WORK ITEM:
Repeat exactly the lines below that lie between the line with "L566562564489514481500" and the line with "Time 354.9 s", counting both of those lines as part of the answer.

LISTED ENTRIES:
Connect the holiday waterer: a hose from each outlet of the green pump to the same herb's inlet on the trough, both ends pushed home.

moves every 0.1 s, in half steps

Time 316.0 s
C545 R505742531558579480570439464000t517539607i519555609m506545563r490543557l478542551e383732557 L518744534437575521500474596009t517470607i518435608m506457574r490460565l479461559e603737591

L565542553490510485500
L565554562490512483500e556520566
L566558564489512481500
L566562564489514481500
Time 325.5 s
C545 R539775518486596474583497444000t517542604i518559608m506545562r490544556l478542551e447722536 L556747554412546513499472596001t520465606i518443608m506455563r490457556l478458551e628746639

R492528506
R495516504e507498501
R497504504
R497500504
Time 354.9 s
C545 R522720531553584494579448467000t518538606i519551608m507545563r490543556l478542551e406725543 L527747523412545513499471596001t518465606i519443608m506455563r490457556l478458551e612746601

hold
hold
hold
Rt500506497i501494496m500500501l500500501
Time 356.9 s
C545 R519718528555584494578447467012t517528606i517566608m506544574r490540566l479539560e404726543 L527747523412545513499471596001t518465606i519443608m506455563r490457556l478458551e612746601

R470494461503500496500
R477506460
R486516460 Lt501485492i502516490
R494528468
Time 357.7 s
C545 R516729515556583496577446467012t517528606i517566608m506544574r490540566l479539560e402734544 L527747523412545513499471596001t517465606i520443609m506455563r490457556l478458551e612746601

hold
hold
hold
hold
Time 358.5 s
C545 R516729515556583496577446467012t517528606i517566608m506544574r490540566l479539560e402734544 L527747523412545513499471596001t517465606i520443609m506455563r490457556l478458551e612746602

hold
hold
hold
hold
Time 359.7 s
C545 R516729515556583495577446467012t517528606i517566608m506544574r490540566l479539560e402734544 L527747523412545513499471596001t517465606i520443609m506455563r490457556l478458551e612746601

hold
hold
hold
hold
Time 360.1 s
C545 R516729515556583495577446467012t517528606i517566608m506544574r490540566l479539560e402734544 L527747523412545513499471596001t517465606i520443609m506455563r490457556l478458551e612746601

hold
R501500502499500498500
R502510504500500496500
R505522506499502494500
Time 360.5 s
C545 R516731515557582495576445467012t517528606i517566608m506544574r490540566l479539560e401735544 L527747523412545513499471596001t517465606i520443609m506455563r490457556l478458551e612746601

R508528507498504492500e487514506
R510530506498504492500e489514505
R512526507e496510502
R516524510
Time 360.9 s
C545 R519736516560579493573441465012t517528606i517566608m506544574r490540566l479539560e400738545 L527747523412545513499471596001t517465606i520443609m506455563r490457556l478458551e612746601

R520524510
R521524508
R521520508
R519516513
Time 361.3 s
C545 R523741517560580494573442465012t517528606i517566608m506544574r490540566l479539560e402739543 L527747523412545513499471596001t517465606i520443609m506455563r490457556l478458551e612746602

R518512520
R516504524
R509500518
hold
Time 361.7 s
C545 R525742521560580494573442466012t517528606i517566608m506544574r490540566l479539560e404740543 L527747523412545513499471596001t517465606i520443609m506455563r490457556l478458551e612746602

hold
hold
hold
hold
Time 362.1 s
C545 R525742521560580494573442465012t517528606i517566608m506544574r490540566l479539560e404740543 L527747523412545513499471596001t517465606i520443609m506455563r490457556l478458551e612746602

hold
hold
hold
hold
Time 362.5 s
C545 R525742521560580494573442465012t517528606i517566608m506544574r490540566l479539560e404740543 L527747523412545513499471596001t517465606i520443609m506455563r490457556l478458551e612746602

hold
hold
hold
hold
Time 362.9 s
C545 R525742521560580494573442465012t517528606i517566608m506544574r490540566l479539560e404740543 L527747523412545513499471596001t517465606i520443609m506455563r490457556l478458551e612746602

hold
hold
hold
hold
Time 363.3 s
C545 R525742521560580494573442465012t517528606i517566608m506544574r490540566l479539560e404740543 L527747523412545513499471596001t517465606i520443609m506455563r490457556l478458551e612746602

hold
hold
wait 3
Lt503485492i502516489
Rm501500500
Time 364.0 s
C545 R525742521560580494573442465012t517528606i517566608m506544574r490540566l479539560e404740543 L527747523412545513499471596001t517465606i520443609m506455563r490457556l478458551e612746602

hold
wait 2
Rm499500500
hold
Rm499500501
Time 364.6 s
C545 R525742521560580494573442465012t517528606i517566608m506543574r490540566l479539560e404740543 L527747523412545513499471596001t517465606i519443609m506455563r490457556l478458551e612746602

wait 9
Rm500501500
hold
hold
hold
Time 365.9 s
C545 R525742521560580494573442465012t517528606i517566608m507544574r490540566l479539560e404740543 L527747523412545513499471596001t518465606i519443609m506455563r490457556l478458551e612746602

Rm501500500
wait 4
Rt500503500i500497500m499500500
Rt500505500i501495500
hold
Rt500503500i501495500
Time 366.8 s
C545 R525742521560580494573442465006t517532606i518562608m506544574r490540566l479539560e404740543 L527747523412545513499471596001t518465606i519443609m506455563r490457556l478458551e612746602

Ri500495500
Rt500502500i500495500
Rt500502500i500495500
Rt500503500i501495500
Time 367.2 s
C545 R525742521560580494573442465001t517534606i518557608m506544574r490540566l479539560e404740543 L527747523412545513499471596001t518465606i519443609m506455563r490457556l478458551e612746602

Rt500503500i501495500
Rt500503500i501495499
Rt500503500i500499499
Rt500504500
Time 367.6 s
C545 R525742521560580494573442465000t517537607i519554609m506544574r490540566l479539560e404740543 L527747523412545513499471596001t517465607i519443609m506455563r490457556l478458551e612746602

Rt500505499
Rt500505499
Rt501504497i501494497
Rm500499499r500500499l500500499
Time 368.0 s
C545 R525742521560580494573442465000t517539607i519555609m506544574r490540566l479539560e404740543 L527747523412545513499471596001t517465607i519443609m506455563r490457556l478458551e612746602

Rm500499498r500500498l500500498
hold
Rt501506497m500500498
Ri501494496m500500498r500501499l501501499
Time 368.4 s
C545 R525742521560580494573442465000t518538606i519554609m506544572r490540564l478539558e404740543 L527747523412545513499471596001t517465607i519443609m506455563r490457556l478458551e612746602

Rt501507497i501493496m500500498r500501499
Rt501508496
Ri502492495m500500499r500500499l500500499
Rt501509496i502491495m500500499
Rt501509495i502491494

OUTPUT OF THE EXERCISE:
L566562564489514481500
Time 325.5 s
C545 R539775518486596474583497444000t517542604i518559608m506545562r490544556l478542551e447722536 L556747554412546513499472596001t520465606i518443608m506455563r490457556l478458551e628746639

R492528506
R495516504e507498501
R497504504
R497500504
Time 354.9 s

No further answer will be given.